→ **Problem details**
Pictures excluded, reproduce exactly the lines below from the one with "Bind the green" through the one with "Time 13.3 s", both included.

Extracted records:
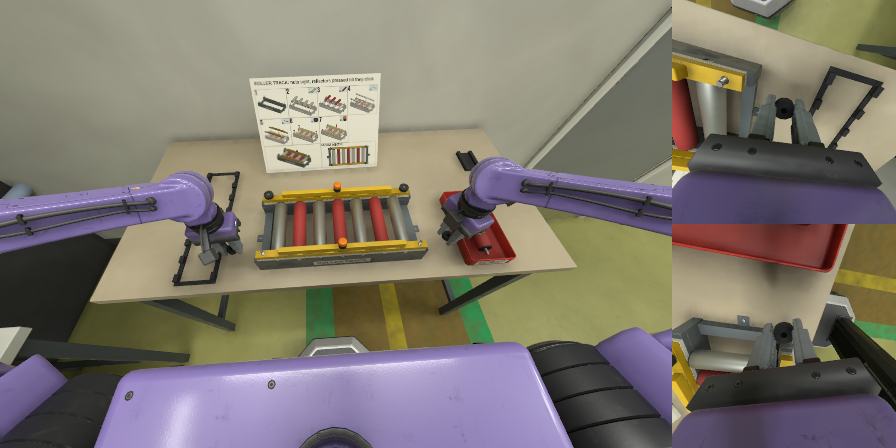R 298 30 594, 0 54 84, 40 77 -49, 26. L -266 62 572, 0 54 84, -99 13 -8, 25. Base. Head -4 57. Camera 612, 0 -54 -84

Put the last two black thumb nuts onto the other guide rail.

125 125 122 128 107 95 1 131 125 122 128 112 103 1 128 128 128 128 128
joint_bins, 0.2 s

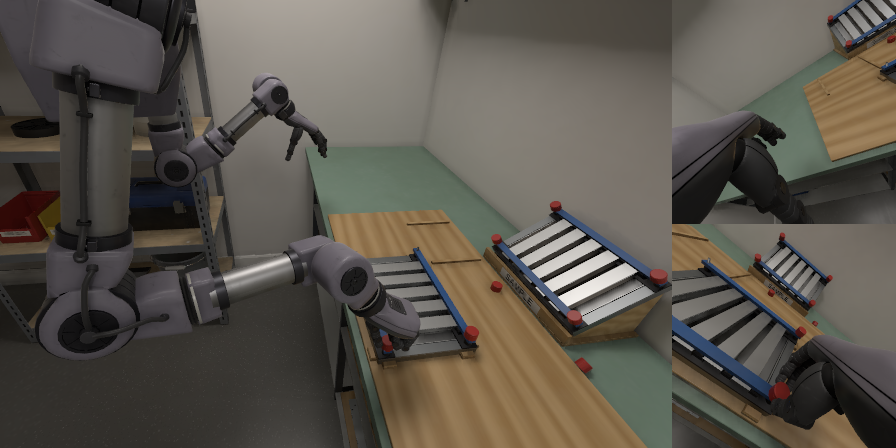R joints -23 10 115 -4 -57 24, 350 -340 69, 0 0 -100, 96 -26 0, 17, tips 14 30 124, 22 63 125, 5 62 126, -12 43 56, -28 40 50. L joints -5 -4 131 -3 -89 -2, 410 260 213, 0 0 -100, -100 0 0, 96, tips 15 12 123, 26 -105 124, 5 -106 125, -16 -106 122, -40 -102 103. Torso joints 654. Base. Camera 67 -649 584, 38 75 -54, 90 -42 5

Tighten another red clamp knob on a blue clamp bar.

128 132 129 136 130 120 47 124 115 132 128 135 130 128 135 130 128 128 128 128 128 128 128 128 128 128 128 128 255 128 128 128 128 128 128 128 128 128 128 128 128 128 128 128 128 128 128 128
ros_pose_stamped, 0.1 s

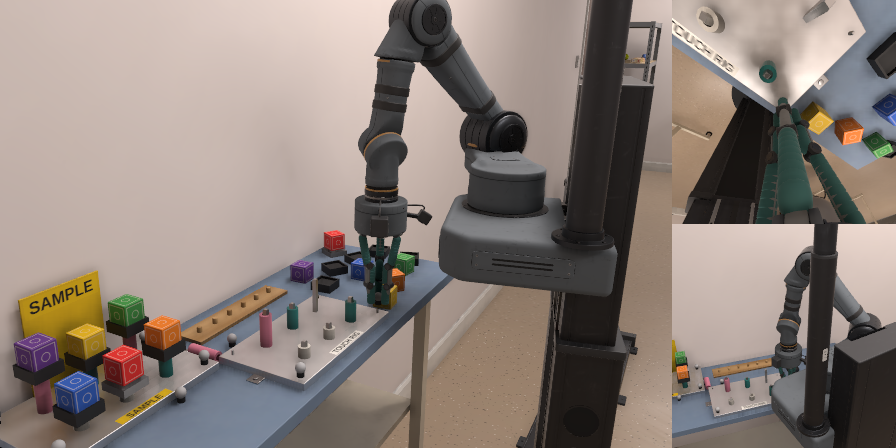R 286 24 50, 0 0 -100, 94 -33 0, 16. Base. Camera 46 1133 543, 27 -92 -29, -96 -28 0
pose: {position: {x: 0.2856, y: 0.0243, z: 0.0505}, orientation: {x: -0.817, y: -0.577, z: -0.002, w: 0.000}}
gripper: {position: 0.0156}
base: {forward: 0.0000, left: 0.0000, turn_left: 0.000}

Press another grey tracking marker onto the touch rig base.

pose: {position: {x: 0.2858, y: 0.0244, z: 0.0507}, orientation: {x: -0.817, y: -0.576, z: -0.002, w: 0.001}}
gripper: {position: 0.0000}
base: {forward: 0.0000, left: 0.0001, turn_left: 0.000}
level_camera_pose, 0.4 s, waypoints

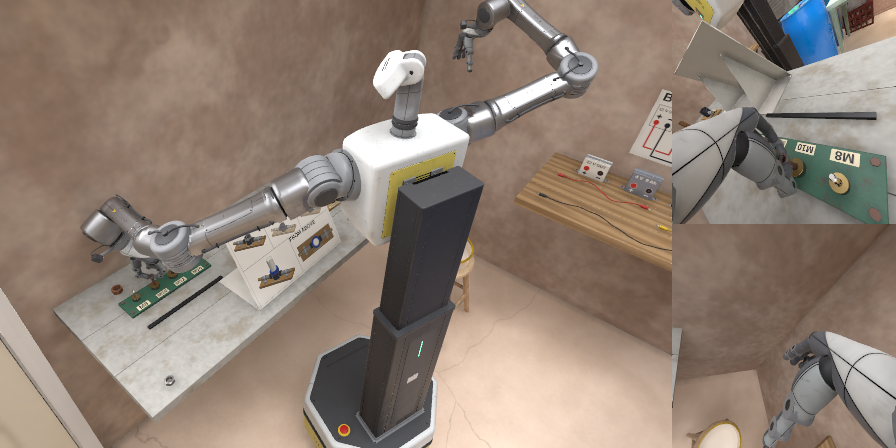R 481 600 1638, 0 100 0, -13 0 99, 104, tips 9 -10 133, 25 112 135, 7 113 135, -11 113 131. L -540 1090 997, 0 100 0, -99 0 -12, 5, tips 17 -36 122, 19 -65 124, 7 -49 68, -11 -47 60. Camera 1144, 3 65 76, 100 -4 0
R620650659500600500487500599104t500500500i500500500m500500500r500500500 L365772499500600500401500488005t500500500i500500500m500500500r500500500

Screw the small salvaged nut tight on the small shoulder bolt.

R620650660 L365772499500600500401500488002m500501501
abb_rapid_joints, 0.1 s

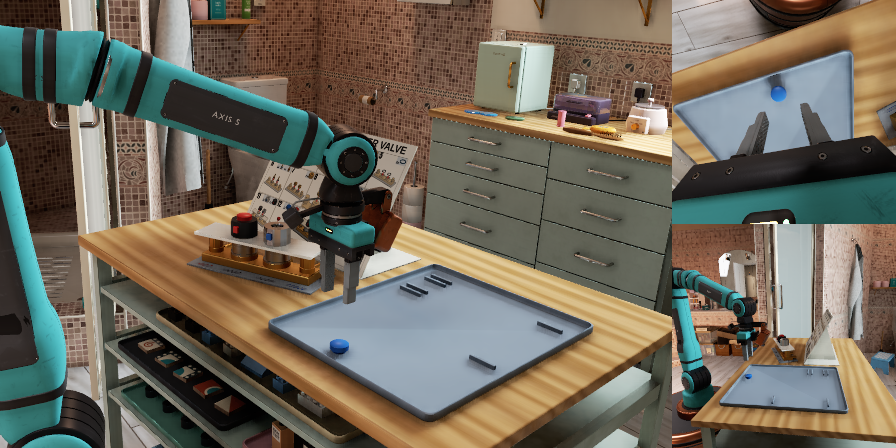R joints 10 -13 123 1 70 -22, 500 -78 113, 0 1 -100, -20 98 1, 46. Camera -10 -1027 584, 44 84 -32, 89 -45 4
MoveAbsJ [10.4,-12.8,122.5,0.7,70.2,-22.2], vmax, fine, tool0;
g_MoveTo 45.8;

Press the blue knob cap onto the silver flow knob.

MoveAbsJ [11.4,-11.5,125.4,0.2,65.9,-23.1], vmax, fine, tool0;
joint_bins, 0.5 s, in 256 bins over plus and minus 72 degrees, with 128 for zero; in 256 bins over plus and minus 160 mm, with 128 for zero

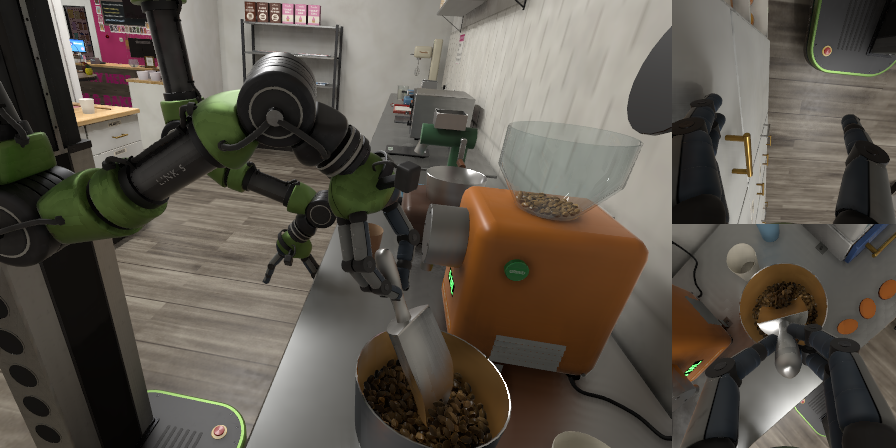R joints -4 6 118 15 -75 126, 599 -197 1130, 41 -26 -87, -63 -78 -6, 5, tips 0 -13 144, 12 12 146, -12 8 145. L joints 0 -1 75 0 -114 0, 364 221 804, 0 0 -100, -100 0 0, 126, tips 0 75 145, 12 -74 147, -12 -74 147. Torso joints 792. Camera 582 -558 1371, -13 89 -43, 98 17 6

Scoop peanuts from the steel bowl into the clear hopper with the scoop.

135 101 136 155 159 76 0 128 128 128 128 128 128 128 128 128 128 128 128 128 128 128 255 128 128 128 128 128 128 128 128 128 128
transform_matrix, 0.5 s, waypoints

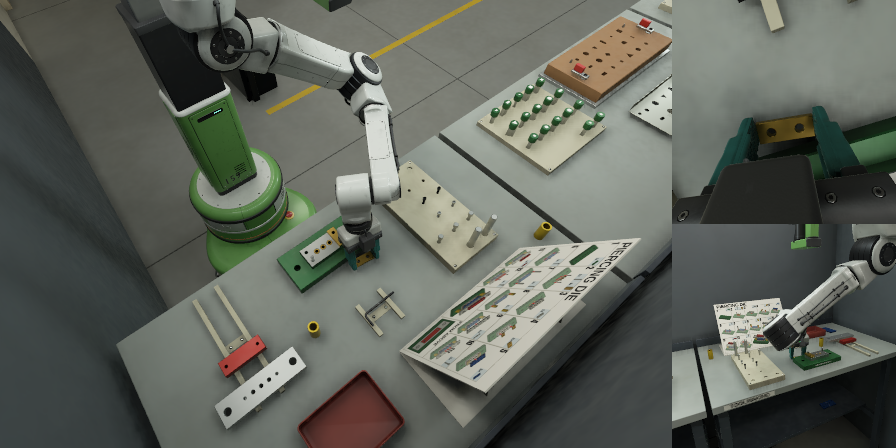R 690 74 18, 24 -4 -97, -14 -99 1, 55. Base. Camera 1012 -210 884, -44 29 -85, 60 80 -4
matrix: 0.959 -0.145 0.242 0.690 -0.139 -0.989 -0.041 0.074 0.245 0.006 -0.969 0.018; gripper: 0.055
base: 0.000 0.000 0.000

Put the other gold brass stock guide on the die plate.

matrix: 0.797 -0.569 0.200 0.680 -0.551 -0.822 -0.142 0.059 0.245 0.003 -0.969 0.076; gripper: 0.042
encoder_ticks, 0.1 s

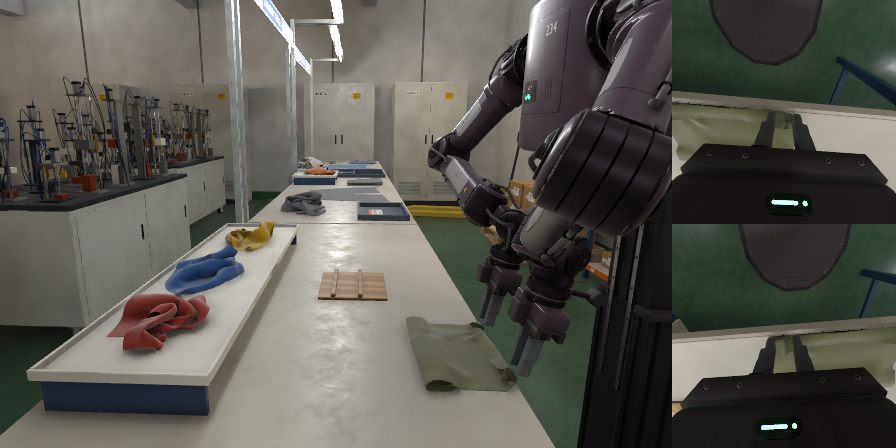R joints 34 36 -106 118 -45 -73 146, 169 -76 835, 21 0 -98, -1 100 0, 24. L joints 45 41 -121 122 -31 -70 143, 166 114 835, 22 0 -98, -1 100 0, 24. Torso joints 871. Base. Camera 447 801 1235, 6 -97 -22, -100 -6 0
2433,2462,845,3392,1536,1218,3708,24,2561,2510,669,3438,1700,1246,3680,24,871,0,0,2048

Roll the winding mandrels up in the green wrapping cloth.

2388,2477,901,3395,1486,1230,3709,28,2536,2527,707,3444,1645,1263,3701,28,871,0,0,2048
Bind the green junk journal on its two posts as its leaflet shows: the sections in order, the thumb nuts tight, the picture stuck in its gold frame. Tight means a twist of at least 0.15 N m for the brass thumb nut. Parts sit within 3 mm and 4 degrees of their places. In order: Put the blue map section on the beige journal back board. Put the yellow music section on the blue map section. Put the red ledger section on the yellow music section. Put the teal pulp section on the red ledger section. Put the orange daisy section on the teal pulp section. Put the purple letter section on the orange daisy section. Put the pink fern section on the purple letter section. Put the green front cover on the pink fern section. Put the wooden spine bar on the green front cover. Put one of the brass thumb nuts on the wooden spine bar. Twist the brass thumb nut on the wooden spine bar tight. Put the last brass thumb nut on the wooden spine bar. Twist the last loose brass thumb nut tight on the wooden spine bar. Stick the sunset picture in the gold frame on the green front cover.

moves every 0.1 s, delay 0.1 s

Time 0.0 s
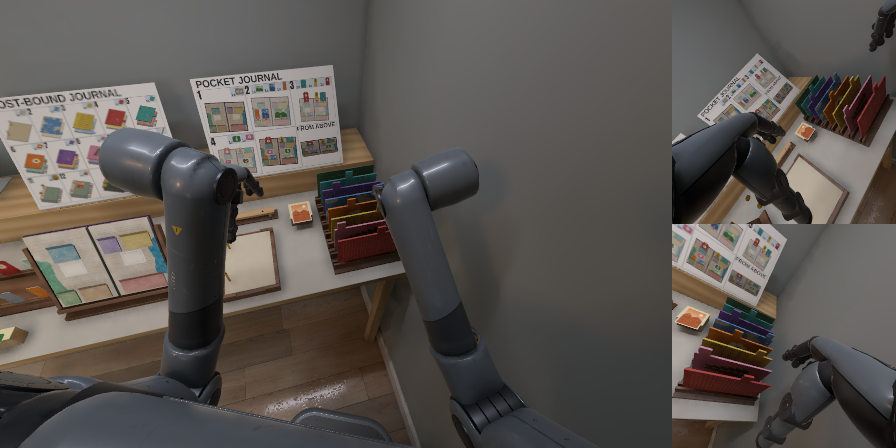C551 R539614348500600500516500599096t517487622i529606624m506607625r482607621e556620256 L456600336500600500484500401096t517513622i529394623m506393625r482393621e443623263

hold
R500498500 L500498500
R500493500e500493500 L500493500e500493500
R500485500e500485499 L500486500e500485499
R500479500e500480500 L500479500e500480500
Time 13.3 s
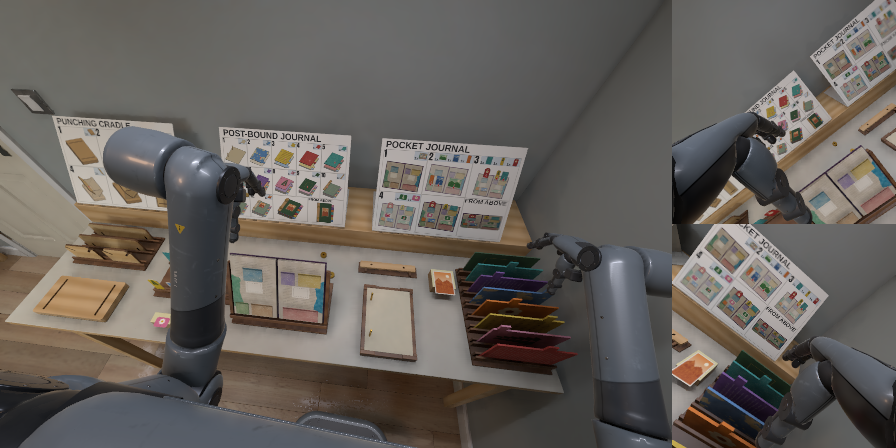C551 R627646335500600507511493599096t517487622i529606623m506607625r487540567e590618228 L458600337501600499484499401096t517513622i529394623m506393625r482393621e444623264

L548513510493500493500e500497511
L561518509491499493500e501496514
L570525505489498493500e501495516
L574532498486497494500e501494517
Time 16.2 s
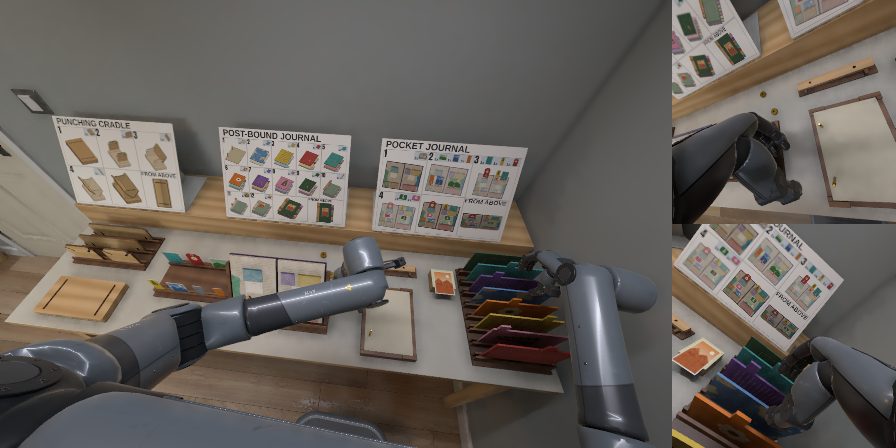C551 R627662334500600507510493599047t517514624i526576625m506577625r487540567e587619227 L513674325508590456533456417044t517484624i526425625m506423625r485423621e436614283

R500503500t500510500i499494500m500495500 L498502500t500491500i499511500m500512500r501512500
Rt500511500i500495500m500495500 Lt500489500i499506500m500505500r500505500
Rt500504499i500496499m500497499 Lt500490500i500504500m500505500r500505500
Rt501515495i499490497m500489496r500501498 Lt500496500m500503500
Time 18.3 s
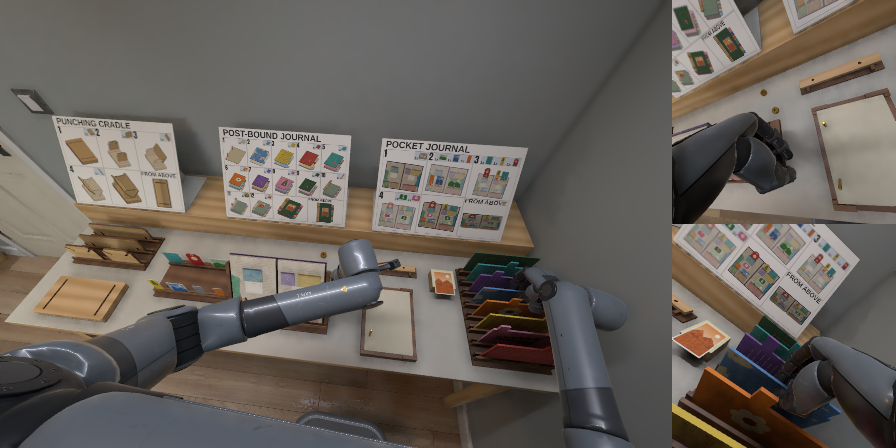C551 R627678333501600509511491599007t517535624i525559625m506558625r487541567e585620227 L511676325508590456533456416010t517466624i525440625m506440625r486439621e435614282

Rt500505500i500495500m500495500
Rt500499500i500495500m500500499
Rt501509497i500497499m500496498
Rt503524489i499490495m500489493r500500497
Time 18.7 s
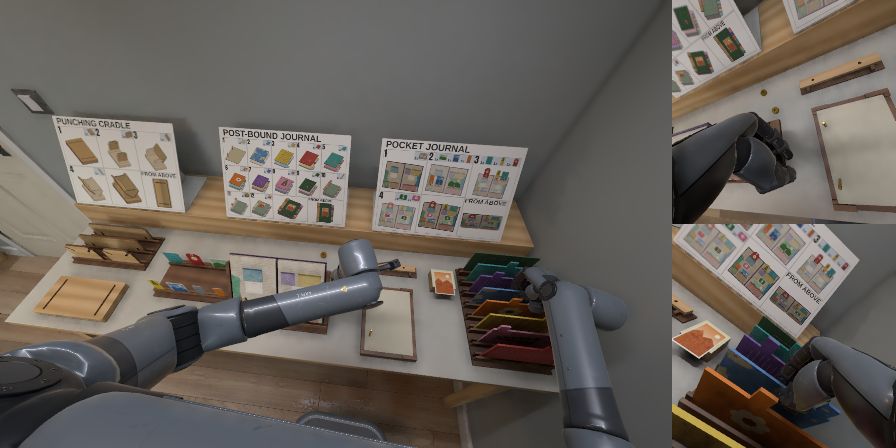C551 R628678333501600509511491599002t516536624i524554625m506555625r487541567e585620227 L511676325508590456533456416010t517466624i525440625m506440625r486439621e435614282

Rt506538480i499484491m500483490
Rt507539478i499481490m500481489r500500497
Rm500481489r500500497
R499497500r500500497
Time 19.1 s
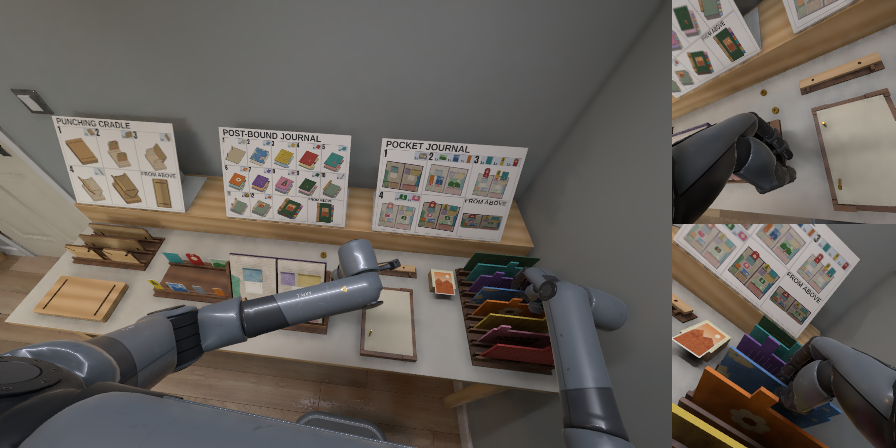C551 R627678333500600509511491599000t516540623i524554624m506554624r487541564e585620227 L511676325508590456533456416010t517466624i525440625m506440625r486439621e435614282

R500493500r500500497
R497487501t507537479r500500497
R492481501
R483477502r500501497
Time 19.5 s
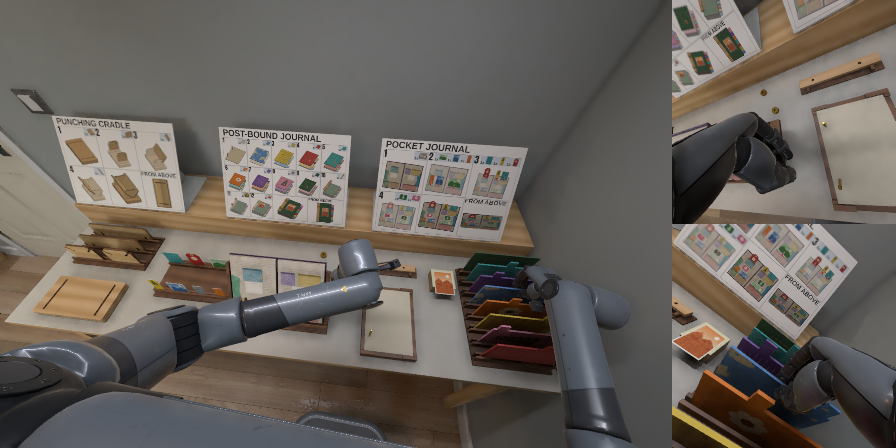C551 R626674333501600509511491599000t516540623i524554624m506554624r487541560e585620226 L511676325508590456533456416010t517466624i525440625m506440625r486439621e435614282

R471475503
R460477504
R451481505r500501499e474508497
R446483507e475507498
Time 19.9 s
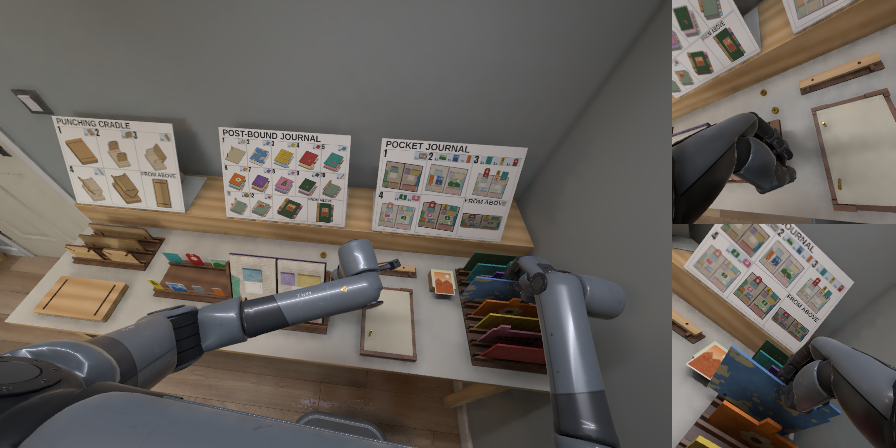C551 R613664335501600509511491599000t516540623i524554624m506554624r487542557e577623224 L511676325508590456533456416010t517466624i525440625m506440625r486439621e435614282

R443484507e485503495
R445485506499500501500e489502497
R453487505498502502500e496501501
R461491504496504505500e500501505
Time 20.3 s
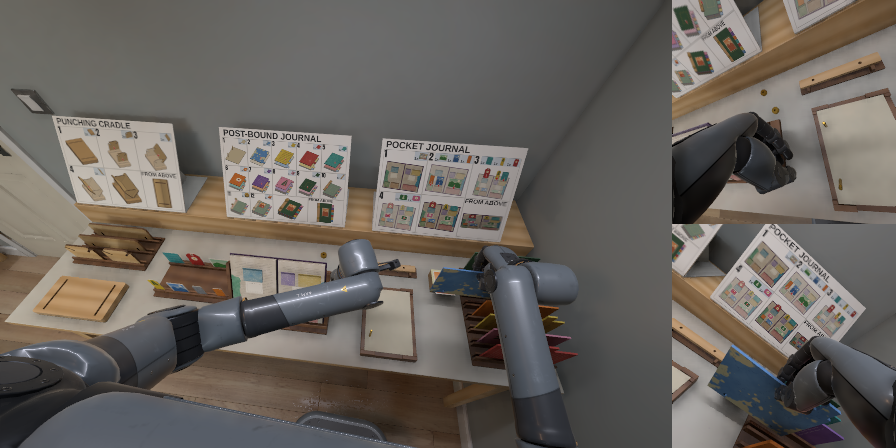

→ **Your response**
Bind the green junk journal on its two posts as its leaflet shows: the sections in order, the thumb nuts tight, the picture stuck in its gold frame. Tight means a twist of at least 0.15 N m for the brass thumb nut. Parts sit within 3 mm and 4 degrees of their places. In order: Put the blue map section on the beige journal back board. Put the yellow music section on the blue map section. Put the red ledger section on the yellow music section. Put the teal pulp section on the red ledger section. Put the orange daisy section on the teal pulp section. Put the purple letter section on the orange daisy section. Put the pink fern section on the purple letter section. Put the green front cover on the pink fern section. Put the wooden spine bar on the green front cover. Put one of the brass thumb nuts on the wooden spine bar. Twist the brass thumb nut on the wooden spine bar tight. Put the last brass thumb nut on the wooden spine bar. Twist the last loose brass thumb nut tight on the wooden spine bar. Stick the sunset picture in the gold frame on the green front cover.

moves every 0.1 s, delay 0.1 s

Time 0.0 s
C551 R539614348500600500516500599096t517487622i529606624m506607625r482607621e556620256 L456600336500600500484500401096t517513622i529394623m506393625r482393621e443623263

hold
R500498500 L500498500
R500493500e500493500 L500493500e500493500
R500485500e500485499 L500486500e500485499
R500479500e500480500 L500479500e500480500
Time 13.3 s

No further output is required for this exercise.